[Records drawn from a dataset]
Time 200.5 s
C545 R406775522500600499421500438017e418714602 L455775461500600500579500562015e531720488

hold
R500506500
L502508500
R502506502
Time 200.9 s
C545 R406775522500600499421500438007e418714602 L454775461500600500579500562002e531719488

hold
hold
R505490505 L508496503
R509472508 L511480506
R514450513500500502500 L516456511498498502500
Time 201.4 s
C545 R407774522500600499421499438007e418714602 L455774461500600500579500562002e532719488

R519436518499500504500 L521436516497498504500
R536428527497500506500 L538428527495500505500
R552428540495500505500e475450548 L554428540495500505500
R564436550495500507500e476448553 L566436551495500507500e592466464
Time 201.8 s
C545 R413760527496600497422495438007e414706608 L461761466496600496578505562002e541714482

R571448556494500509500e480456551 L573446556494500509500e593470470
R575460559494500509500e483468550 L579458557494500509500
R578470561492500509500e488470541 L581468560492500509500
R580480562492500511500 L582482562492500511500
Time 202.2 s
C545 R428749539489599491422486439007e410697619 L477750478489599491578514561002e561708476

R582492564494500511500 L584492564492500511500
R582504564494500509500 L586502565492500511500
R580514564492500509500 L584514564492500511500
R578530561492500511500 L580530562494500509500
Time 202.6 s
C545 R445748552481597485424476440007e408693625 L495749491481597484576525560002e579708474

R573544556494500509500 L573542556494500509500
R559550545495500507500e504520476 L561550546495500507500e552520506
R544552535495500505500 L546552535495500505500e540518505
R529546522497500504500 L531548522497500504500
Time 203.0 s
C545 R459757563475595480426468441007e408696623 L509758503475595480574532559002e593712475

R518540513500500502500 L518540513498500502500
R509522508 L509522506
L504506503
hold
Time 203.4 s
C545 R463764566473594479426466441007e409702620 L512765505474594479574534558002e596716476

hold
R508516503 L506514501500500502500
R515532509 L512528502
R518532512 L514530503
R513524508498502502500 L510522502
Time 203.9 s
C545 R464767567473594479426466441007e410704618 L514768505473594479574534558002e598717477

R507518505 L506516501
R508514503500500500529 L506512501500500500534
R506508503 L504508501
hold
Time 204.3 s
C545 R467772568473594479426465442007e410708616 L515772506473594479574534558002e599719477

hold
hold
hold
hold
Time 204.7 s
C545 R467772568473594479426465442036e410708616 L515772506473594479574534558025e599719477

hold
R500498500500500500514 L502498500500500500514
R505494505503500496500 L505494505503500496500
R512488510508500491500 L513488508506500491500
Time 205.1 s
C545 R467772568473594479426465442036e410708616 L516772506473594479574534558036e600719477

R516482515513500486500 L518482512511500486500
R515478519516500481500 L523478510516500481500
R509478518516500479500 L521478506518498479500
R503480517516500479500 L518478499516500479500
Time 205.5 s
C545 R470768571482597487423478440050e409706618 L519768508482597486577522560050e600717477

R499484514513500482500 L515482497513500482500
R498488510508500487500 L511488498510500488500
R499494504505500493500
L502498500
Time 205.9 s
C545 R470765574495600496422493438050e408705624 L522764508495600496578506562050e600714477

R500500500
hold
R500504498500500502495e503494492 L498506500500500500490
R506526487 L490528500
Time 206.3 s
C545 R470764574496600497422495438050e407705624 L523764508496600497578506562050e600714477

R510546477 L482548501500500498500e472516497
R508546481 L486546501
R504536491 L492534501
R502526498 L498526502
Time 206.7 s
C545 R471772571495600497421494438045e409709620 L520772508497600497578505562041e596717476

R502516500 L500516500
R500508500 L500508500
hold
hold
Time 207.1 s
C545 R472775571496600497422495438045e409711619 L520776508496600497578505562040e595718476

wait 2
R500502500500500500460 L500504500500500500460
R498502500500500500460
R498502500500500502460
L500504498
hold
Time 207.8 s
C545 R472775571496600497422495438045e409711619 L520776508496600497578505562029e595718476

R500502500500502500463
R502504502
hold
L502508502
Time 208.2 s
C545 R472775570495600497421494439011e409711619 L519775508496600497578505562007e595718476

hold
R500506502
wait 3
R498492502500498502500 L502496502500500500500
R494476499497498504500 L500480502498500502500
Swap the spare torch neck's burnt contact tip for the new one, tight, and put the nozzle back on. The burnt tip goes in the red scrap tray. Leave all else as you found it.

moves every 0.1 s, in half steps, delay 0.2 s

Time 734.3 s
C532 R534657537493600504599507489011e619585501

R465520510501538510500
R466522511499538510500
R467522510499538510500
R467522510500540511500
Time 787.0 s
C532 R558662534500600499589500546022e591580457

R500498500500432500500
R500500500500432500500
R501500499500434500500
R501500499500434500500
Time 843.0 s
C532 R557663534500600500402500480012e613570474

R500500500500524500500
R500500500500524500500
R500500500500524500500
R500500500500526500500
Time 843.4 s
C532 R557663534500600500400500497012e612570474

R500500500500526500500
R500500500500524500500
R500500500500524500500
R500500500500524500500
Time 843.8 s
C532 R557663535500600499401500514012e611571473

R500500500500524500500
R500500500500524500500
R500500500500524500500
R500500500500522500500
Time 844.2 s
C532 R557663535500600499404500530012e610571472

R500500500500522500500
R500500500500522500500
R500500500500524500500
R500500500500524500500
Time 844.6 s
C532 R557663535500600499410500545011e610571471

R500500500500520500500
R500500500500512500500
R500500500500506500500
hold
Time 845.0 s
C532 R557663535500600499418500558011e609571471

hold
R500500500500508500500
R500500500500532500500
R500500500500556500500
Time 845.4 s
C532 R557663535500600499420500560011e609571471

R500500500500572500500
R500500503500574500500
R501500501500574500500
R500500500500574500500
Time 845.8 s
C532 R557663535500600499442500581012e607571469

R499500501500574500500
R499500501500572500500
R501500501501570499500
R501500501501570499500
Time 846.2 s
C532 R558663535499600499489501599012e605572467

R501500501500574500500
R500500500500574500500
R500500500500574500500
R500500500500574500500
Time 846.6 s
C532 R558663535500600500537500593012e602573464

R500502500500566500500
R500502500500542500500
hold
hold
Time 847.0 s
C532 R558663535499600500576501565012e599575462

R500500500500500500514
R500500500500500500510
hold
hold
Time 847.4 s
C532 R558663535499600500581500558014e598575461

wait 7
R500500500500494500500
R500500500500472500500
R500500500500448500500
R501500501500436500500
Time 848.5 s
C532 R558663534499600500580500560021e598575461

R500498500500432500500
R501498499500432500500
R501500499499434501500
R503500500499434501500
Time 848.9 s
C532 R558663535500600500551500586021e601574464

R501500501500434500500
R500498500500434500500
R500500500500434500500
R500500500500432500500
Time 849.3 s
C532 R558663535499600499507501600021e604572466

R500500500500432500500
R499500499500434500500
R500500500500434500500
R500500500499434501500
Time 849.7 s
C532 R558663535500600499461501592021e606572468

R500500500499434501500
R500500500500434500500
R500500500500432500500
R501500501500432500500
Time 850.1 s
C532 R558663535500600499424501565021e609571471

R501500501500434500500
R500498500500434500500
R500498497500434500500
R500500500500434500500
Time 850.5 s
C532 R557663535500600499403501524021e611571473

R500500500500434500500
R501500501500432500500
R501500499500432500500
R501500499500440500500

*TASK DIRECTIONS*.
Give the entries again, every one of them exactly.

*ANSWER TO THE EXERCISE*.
Time 200.5 s
C545 R406775522500600499421500438017e418714602 L455775461500600500579500562015e531720488

hold
R500506500
L502508500
R502506502
Time 200.9 s
C545 R406775522500600499421500438007e418714602 L454775461500600500579500562002e531719488

hold
hold
R505490505 L508496503
R509472508 L511480506
R514450513500500502500 L516456511498498502500
Time 201.4 s
C545 R407774522500600499421499438007e418714602 L455774461500600500579500562002e532719488

R519436518499500504500 L521436516497498504500
R536428527497500506500 L538428527495500505500
R552428540495500505500e475450548 L554428540495500505500
R564436550495500507500e476448553 L566436551495500507500e592466464
Time 201.8 s
C545 R413760527496600497422495438007e414706608 L461761466496600496578505562002e541714482

R571448556494500509500e480456551 L573446556494500509500e593470470
R575460559494500509500e483468550 L579458557494500509500
R578470561492500509500e488470541 L581468560492500509500
R580480562492500511500 L582482562492500511500
Time 202.2 s
C545 R428749539489599491422486439007e410697619 L477750478489599491578514561002e561708476

R582492564494500511500 L584492564492500511500
R582504564494500509500 L586502565492500511500
R580514564492500509500 L584514564492500511500
R578530561492500511500 L580530562494500509500
Time 202.6 s
C545 R445748552481597485424476440007e408693625 L495749491481597484576525560002e579708474

R573544556494500509500 L573542556494500509500
R559550545495500507500e504520476 L561550546495500507500e552520506
R544552535495500505500 L546552535495500505500e540518505
R529546522497500504500 L531548522497500504500
Time 203.0 s
C545 R459757563475595480426468441007e408696623 L509758503475595480574532559002e593712475

R518540513500500502500 L518540513498500502500
R509522508 L509522506
L504506503
hold
Time 203.4 s
C545 R463764566473594479426466441007e409702620 L512765505474594479574534558002e596716476

hold
R508516503 L506514501500500502500
R515532509 L512528502
R518532512 L514530503
R513524508498502502500 L510522502
Time 203.9 s
C545 R464767567473594479426466441007e410704618 L514768505473594479574534558002e598717477

R507518505 L506516501
R508514503500500500529 L506512501500500500534
R506508503 L504508501
hold
Time 204.3 s
C545 R467772568473594479426465442007e410708616 L515772506473594479574534558002e599719477

hold
hold
hold
hold
Time 204.7 s
C545 R467772568473594479426465442036e410708616 L515772506473594479574534558025e599719477

hold
R500498500500500500514 L502498500500500500514
R505494505503500496500 L505494505503500496500
R512488510508500491500 L513488508506500491500
Time 205.1 s
C545 R467772568473594479426465442036e410708616 L516772506473594479574534558036e600719477

R516482515513500486500 L518482512511500486500
R515478519516500481500 L523478510516500481500
R509478518516500479500 L521478506518498479500
R503480517516500479500 L518478499516500479500
Time 205.5 s
C545 R470768571482597487423478440050e409706618 L519768508482597486577522560050e600717477

R499484514513500482500 L515482497513500482500
R498488510508500487500 L511488498510500488500
R499494504505500493500
L502498500
Time 205.9 s
C545 R470765574495600496422493438050e408705624 L522764508495600496578506562050e600714477

R500500500
hold
R500504498500500502495e503494492 L498506500500500500490
R506526487 L490528500
Time 206.3 s
C545 R470764574496600497422495438050e407705624 L523764508496600497578506562050e600714477

R510546477 L482548501500500498500e472516497
R508546481 L486546501
R504536491 L492534501
R502526498 L498526502
Time 206.7 s
C545 R471772571495600497421494438045e409709620 L520772508497600497578505562041e596717476

R502516500 L500516500
R500508500 L500508500
hold
hold
Time 207.1 s
C545 R472775571496600497422495438045e409711619 L520776508496600497578505562040e595718476

wait 2
R500502500500500500460 L500504500500500500460
R498502500500500500460
R498502500500500502460
L500504498
hold
Time 207.8 s
C545 R472775571496600497422495438045e409711619 L520776508496600497578505562029e595718476

R500502500500502500463
R502504502
hold
L502508502
Time 208.2 s
C545 R472775570495600497421494439011e409711619 L519775508496600497578505562007e595718476

hold
R500506502
wait 3
R498492502500498502500 L502496502500500500500
R494476499497498504500 L500480502498500502500
Swap the spare torch neck's burnt contact tip for the new one, tight, and put the nozzle back on. The burnt tip goes in the red scrap tray. Leave all else as you found it.

moves every 0.1 s, in half steps, delay 0.2 s

Time 734.3 s
C532 R534657537493600504599507489011e619585501

R465520510501538510500
R466522511499538510500
R467522510499538510500
R467522510500540511500
Time 787.0 s
C532 R558662534500600499589500546022e591580457

R500498500500432500500
R500500500500432500500
R501500499500434500500
R501500499500434500500
Time 843.0 s
C532 R557663534500600500402500480012e613570474

R500500500500524500500
R500500500500524500500
R500500500500524500500
R500500500500526500500
Time 843.4 s
C532 R557663534500600500400500497012e612570474

R500500500500526500500
R500500500500524500500
R500500500500524500500
R500500500500524500500
Time 843.8 s
C532 R557663535500600499401500514012e611571473

R500500500500524500500
R500500500500524500500
R500500500500524500500
R500500500500522500500
Time 844.2 s
C532 R557663535500600499404500530012e610571472

R500500500500522500500
R500500500500522500500
R500500500500524500500
R500500500500524500500
Time 844.6 s
C532 R557663535500600499410500545011e610571471

R500500500500520500500
R500500500500512500500
R500500500500506500500
hold
Time 845.0 s
C532 R557663535500600499418500558011e609571471

hold
R500500500500508500500
R500500500500532500500
R500500500500556500500
Time 845.4 s
C532 R557663535500600499420500560011e609571471

R500500500500572500500
R500500503500574500500
R501500501500574500500
R500500500500574500500
Time 845.8 s
C532 R557663535500600499442500581012e607571469

R499500501500574500500
R499500501500572500500
R501500501501570499500
R501500501501570499500
Time 846.2 s
C532 R558663535499600499489501599012e605572467

R501500501500574500500
R500500500500574500500
R500500500500574500500
R500500500500574500500
Time 846.6 s
C532 R558663535500600500537500593012e602573464

R500502500500566500500
R500502500500542500500
hold
hold
Time 847.0 s
C532 R558663535499600500576501565012e599575462

R500500500500500500514
R500500500500500500510
hold
hold
Time 847.4 s
C532 R558663535499600500581500558014e598575461

wait 7
R500500500500494500500
R500500500500472500500
R500500500500448500500
R501500501500436500500
Time 848.5 s
C532 R558663534499600500580500560021e598575461

R500498500500432500500
R501498499500432500500
R501500499499434501500
R503500500499434501500
Time 848.9 s
C532 R558663535500600500551500586021e601574464

R501500501500434500500
R500498500500434500500
R500500500500434500500
R500500500500432500500
Time 849.3 s
C532 R558663535499600499507501600021e604572466

R500500500500432500500
R499500499500434500500
R500500500500434500500
R500500500499434501500
Time 849.7 s
C532 R558663535500600499461501592021e606572468

R500500500499434501500
R500500500500434500500
R500500500500432500500
R501500501500432500500
Time 850.1 s
C532 R558663535500600499424501565021e609571471

R501500501500434500500
R500498500500434500500
R500498497500434500500
R500500500500434500500
Time 850.5 s
C532 R557663535500600499403501524021e611571473

R500500500500434500500
R501500501500432500500
R501500499500432500500
R501500499500440500500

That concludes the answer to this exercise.